Abandoned cities
It's a fact of life on the web: personal sites close down. The demands of off-line life may necessitate a hiatus, or perhaps the author simply loses interest in writing. Most bloggers create and distribute their work for free, so when faced with adversity it can be difficult to make publishing a priority.
Of course, most of the time the author will make a brief announcement that she is "taking a break," to let their regular readers know that updates will not be coming for a while. When a site closes down permanently there will often be a farewell post, sometimes with explanations, sometimes without. But sometimes a site will be abandoned without any explanation whatsoever.
During my time on-line I've experienced this sudden absence on a few occasions, where a writer who I enjoyed just stops writing. When it was a person to whom I felt a personal connection, or who had posted about personal worries or depression, the abrupt disappearance was more troubling. Still, though, there was nothing I could do. The unanswered questions nag at me for a while, but the web is a vast space, and soon enough something new comes along to distract me.
On three occasions, though, the questions were answered, although without favorable outcomes. Three times there were delayed updates to the site, posted by family members who bore the burden of telling a community they neither knew nor understood that the person behind the words had died: twice from suicide, once from a disease we never knew she was fighting. While difficult to read, at least there was a sense of closure, with the open comments on the sites serving as digital wakes.
With the explosion of blogs, journals, and MySpace pages in recent years, these events are almost commonplace. The availability of Internet access to the armed forces has enabled many soldiers to create blogs, and soldiers die with appalling frequency these days; it is a certainty that many of those new bloggers are gone. All told, by this point there must be thousands of electronic revenants haunting the web, some with closure, some simply remaining unsolved forever.
I don't want that to happen to me, or to this site. In the past I made arrangements with a friend to act as my on-line executor, sending her the account names and passwords she would need to post on my behalf, and the text of my final published words. However, even with the planning, I never got around to completing that final step. When the project went past theory and into practice there was just something vaguely unsettling about it all.
Of course, a couple of years ago I nearly died, without having finished that chapter. While I was in the hospital, waiting my turn for surgery, I fired up the laptop and wrote the epilogue to my on-line life. It was tough; you can't exactly ask someone to edit something that personal, and I am not immune to the irony of having my last words be full of misspellings and grammatical errors. Fortunately, it wasn't needed; Demerol is an excellent painkiller, but a lousy muse.
What immortality I may achieve will be digital — bit-based words swirling through the Internet's luminiferous aether until the last server is unplugged. I can't say with certainty that it will ever mean anything, but I will do my best to provide a reasonable "final episode."






4 Comments:
I think there's all kinds of ramifications and consequences to the online extensions of ourselves that we as a society haven't figured out yet in terms of norms and standards and taboos. All this interwebs chaos is still very new and poorly understood (remember the tubes!) in the wider context of the history of social norms.
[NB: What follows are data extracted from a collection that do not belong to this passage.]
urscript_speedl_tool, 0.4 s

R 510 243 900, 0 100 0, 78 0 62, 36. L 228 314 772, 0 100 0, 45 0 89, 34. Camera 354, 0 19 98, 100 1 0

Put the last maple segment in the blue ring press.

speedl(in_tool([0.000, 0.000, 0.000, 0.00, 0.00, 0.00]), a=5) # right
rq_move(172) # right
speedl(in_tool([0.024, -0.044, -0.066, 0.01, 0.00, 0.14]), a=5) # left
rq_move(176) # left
For a local example, there's Janice Guillen, the 18-year-old girl recently arrested for participating in the murder of a homeless man. The Pulp claims to have found her myspace page. If true, then what's going to happen to that page? Will her family take it over and use it as a forum to raise money for a legal defense fund? Do they even know it exists? Will Ms. Guillen herself return to the page and update her most recent predicament, seeking sympathy and support from myspace friends? How many adds do you get for killing a homeless guy? Or will her myspace become a magnet for personal attacks and insults, and eventually shut down? What if she tries to maintain it from prison, sending out pics and posts to a friend who plugs in the information for her? Does myspace have a policy covering incarcerated users?
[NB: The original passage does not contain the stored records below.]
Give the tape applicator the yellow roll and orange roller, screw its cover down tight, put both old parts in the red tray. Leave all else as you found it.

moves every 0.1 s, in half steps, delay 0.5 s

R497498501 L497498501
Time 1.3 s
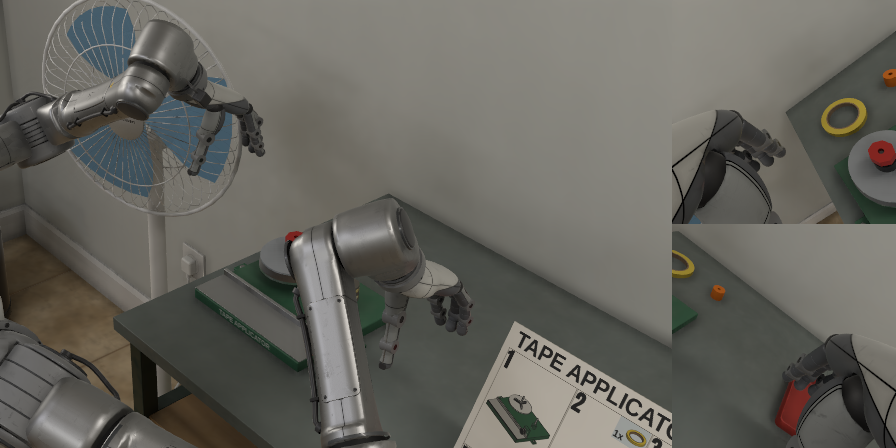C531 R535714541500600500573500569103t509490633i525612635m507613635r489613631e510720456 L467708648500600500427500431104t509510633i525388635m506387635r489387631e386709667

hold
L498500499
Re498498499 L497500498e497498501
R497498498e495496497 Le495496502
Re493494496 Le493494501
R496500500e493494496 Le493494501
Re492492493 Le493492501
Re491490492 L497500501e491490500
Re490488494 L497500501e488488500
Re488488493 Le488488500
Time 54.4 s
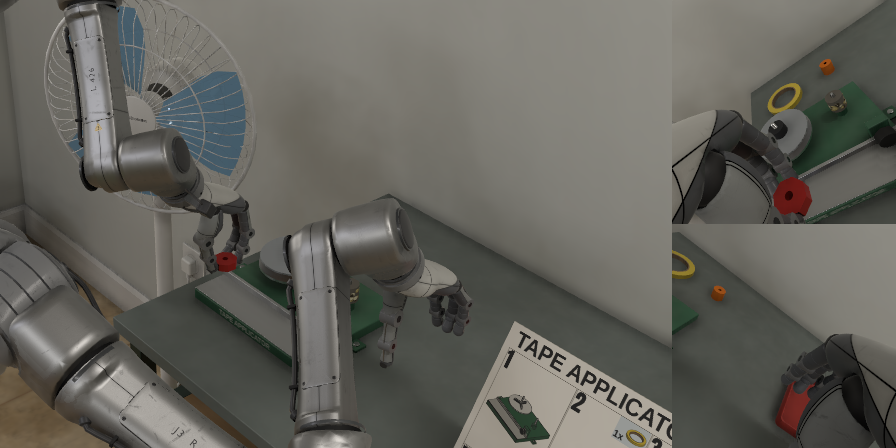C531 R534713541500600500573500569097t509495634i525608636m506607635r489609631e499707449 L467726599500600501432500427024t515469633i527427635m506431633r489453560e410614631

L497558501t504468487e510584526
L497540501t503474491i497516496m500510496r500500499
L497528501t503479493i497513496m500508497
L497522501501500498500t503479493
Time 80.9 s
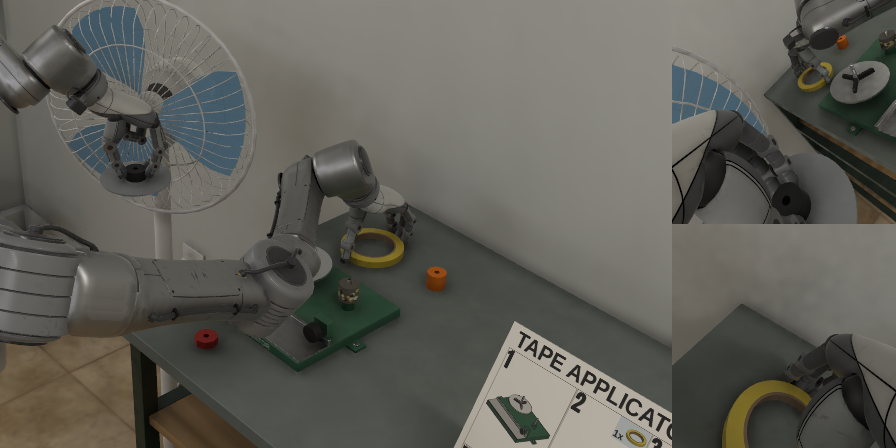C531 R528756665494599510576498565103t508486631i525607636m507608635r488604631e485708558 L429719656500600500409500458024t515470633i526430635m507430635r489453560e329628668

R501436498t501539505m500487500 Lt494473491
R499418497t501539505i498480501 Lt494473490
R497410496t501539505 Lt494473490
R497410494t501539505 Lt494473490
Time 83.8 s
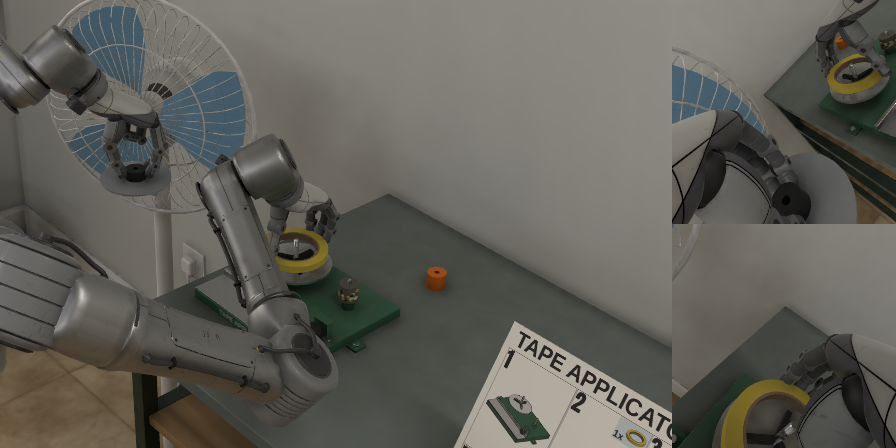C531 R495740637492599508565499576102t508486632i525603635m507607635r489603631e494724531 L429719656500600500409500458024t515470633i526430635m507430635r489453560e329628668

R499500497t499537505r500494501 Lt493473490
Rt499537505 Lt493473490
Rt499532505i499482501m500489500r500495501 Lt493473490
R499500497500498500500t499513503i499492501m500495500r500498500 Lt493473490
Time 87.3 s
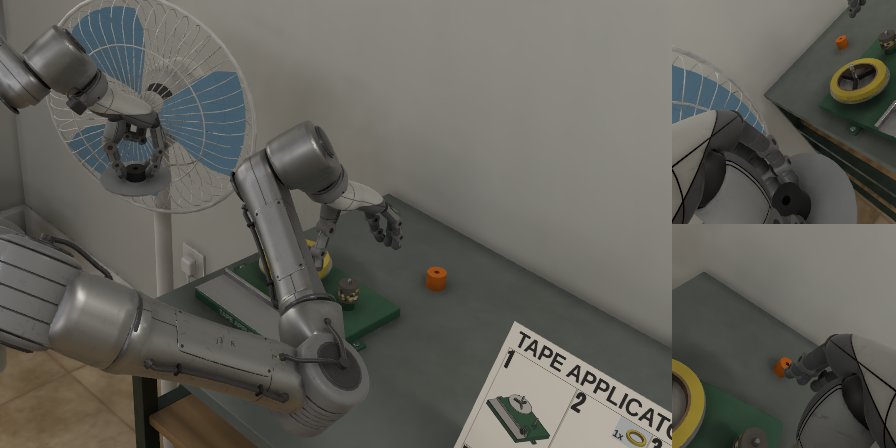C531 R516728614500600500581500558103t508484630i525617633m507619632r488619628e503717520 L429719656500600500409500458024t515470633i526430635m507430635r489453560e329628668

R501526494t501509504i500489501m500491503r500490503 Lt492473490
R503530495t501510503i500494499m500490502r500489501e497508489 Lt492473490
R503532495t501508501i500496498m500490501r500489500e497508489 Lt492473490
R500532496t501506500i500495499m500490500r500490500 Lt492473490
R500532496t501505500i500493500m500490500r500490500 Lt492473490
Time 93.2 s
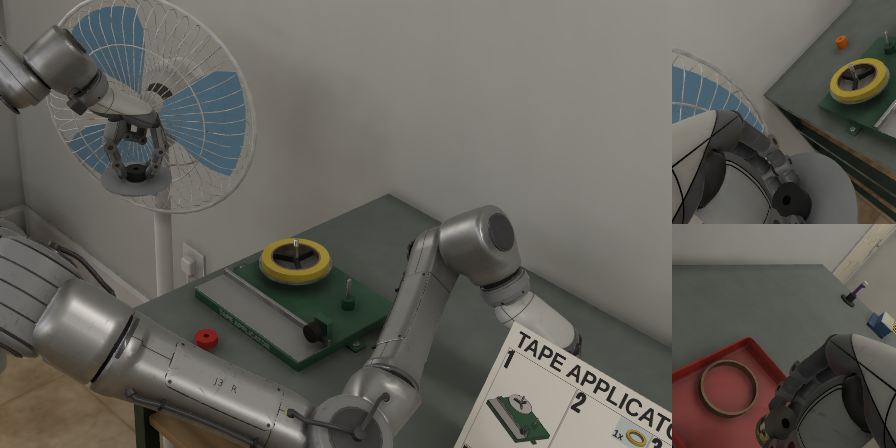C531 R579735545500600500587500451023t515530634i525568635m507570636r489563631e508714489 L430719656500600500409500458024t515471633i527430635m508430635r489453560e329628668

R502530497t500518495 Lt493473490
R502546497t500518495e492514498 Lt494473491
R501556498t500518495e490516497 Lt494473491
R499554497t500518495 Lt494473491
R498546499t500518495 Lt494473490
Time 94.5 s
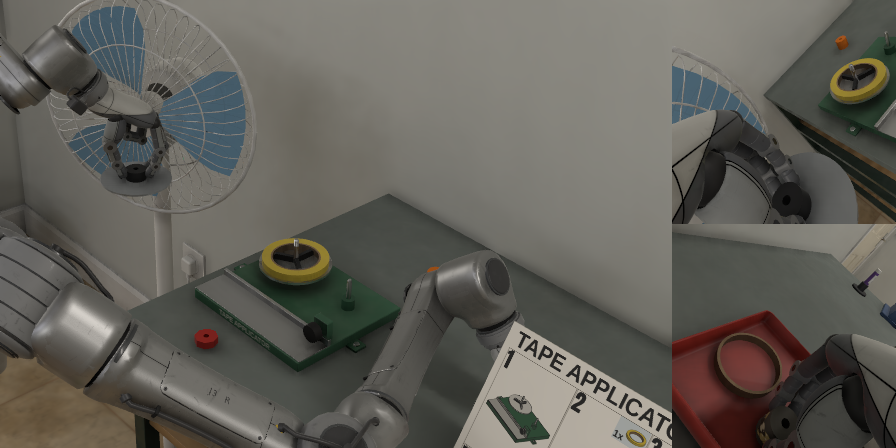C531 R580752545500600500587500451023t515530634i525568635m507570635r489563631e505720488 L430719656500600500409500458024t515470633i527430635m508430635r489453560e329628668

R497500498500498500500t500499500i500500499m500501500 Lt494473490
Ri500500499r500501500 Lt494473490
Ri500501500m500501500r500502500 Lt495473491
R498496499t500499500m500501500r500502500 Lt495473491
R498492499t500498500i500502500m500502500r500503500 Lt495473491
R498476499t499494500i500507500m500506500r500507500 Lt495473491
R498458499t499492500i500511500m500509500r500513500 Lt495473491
I've also thought about that unsettling moment when, for reasons beyond my control, I cease to publish online. Like you, I've arranged for others to have access so that announcements can be made, but I have written no last words. I don't know that they are mind to write.
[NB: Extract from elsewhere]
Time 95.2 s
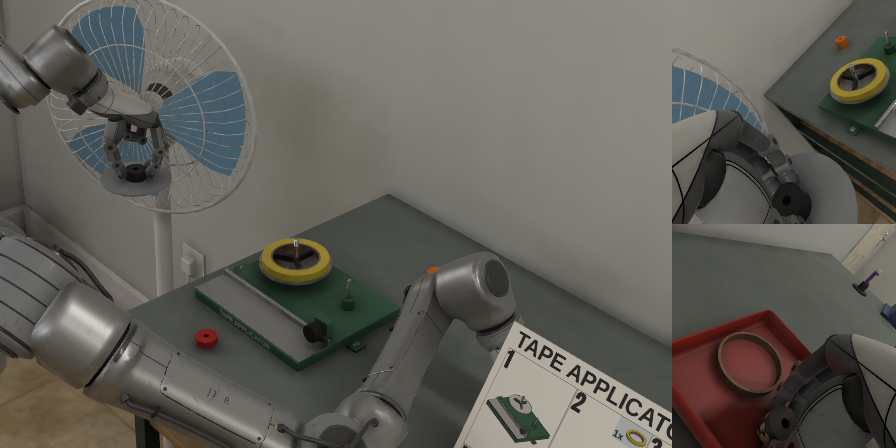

Of course, I also hope that the whim of technology doesn't remove me, either. Having everything vanish into white space is disturbing.
"I'm not dead yet!"
I've thought about this, too, and the truth is that I don't want to give out my passwords (mainly the e-mail ones) because I don't think there's anyone in my life who would not snoop around.
There's a lot of incriminating stuff in my various e-mail accounts. I prefer to be dead when my friends and family stumble upon them.
For now, the passwords are all sealed in my will.